Whoever the mortar crews were, they were good. The first salvo of rounds crashed into the barracks area, shattering the timber buildings and setting the ruins ablaze. By the light of the fires, Lon saw the men and women of his unit scattering to their pre-set defense positions on the perimeter. The warning had been adequate, just, to get most of them out of the barracks but he could see from the numbers that some hadn’t made it and that his little force had already been depleted. Then the ground shook under his feet as further salvos of mortar rounds struck home. His command post had been one of the targets of the latest barrage and he saw it crumpling under the impacts.
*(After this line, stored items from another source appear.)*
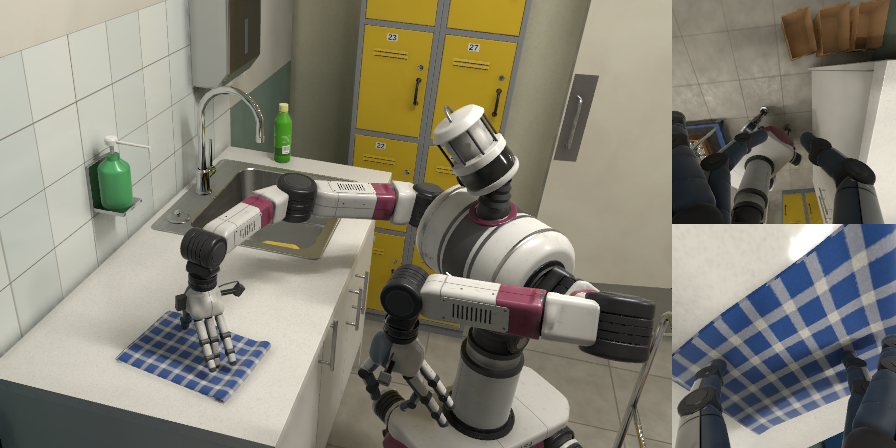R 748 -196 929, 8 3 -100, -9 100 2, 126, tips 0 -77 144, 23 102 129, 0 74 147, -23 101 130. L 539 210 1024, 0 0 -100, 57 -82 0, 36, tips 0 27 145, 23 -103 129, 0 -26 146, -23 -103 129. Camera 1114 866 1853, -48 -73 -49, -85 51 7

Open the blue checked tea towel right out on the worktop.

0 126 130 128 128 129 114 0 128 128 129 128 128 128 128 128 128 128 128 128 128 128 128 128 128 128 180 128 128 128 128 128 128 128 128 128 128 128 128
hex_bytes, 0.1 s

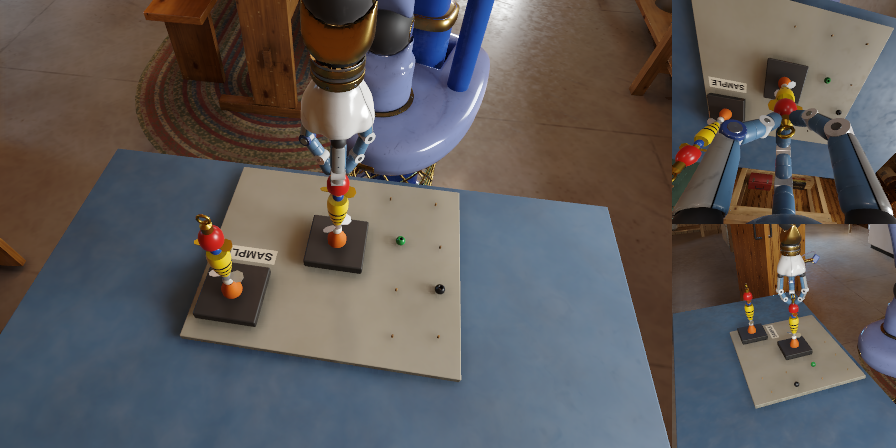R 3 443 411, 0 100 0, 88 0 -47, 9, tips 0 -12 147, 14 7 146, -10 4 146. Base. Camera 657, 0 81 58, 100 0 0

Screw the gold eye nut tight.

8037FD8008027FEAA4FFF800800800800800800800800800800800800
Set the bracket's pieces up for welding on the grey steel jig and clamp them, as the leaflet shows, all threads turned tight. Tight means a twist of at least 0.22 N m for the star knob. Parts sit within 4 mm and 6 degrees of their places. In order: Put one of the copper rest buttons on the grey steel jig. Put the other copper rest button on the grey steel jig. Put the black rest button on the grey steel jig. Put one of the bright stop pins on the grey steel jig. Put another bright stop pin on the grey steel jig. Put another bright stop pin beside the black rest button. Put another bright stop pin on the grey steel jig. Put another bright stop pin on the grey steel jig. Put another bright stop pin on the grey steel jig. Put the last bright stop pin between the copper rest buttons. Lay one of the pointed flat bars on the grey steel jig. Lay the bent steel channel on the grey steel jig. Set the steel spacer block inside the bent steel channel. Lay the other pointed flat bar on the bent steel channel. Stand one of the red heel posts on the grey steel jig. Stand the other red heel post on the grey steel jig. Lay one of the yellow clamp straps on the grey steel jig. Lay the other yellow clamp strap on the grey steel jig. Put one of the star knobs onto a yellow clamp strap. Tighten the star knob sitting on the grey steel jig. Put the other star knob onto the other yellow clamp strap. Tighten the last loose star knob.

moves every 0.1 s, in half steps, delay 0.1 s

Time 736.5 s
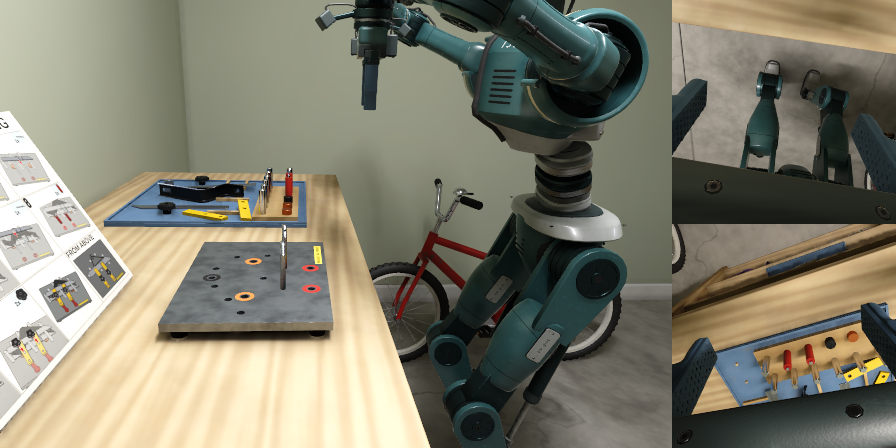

Even worse, the radio shack was also a burning ruin. Border Post 1147E was isolated from help.
Lon knew something else, the mortar fire was too precise, too accurate for this to be a normal border incident. The troops out there were Myanmar Army regulars. Not just regulars but troops from one of the few really competent units in the Myanmar Army. Most Myanmarese units were a joke, a ‘battalion’ might be as few as twenty men, armed with light infantry weapons, and with a few porters to carry their supplies. This unit was different, they knew what they were doing, were here in strength and had a full complement of weaponry. As if to confirm his impression, the whole post area was suddenly bathed in brilliant light. The mortars had switched to firing flares, illuminating their targets while the surrounding jungle remained in darkness. The crackle of machine gun fire from his defenses just confirmed what he already knew, the main attack was just starting.